The presentation, recorded as a video [21], was made available to a group of students. In the beginning, general information about trusses is presented, followed by a discussion of the principle of how a truss works using the discussed model. Then, it was presented how the model, subjected to loads changing in real-time, reacted and presented the values and nature of the stresses in the bars by means of LED lighting. Several variants of loading are presented, each time illustrating the work of the truss with changing lighting.

Later in the study, viewers were asked to complete a voluntary survey. 51 people participated in the study. In the survey, the questions were divided into two groups, in line with the expectations described above.

In the first group of questions related to the presentation itself and the effectiveness of explaining how the truss works, the answers were presented in Figure 8, Figure 9, Figure 10 and Figure 11.

In the second group of questions relating to the possibility of using the physical model to learn statics, the answers are presented in Figure 12, Figure 13, Figure 14 and Figure 15.

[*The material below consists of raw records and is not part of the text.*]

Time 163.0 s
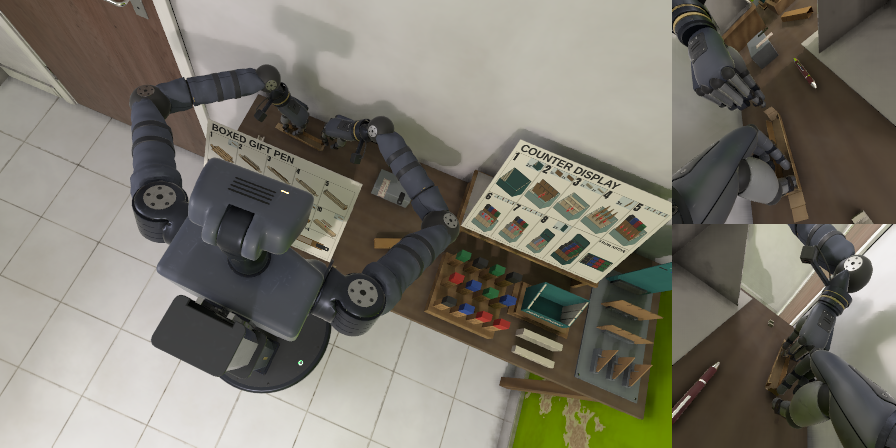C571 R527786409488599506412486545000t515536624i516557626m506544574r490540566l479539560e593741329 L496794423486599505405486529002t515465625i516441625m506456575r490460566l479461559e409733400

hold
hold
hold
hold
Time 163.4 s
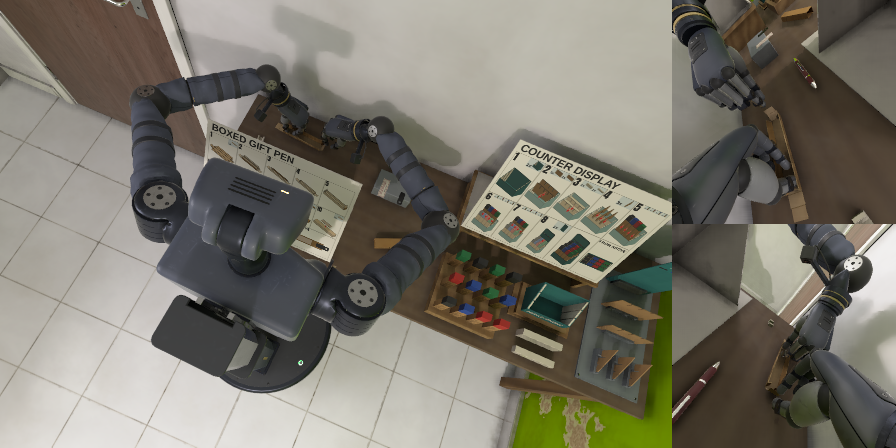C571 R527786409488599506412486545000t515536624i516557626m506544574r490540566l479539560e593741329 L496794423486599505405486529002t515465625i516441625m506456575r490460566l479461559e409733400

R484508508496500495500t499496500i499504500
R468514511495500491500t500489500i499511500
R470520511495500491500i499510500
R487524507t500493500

In addition, students making the truss model determined the impact (on a scale of 0–10: 1—minimal, 10—very high) of taking part in the project on their skills in the following areas:

• learning programming—9 points
• learning the basics of electronics—7 points
• improving the ability to analyze structures—5 points
• ability to manage a complex project—8 points

Although the project participants rated its impact highly on their skills, it was surprising that the assessment of the impact on their ability to analyze structures was low (5 points). After additional discussion, the explanation was the fact that the participants of the project were outstanding students with extensive knowledge, and the work on a simple in terms of static calculations truss did not bring new knowledge to their analytical skills.

6. Conclusions and Future Works

The physical truss model described above is still being tested and the verification of its educational value has been suspended by online teaching. However, after the survey, it can be concluded that her contribution to an intuitive understanding of the distribution of internal forces in the truss among students of Architecture is significant. The conducted survey showed a significant didactic potential of the experiment. The applied method of visualizing the forces by means of LED lights was clear (Figure 9), enabling the understanding of the work of individual elements of the truss (Figure 10). The surveyed students showed great interest in the project (Figure 8) as well as recommended its use in further teaching (Figure 15). Some surprise was the results of the survey showing a smaller than expected influence of the model on the understanding of the structure work (Figure 11 and Figure 13). We believe that this is due to the video presentation of the model without the possibility of independent experimenting with forces, which is a consequence of distance learning. In the future, after the presentation of the model at stationary courses, it will be possible to verify this statement.

This experiment can also be useful in teaching structural engineering students because it can shape their awareness of the relationship between subjective beautiful shape (enhanced with colors representing internal forces, which can be especially evident in the case of large structures with a large number of bars) and the optimal form of structure.

The project will be further developed and then it is planned to design a bar with internal force sensors measuring in real-time, which would enable the implementation of trusses of any geometry without the need to program it in a microcontroller. The realization of spatial bar structures with complex geometry showing the distortion of internal forces would be an attractive teaching tool and it can even be made in the form of an interactive façade on any bar structure, e.g., a dome, or as a cover for a bridge structure. Such a facade can strengthen the aesthetic message of the building and at the same time cause the interest of recipients in engineering problems.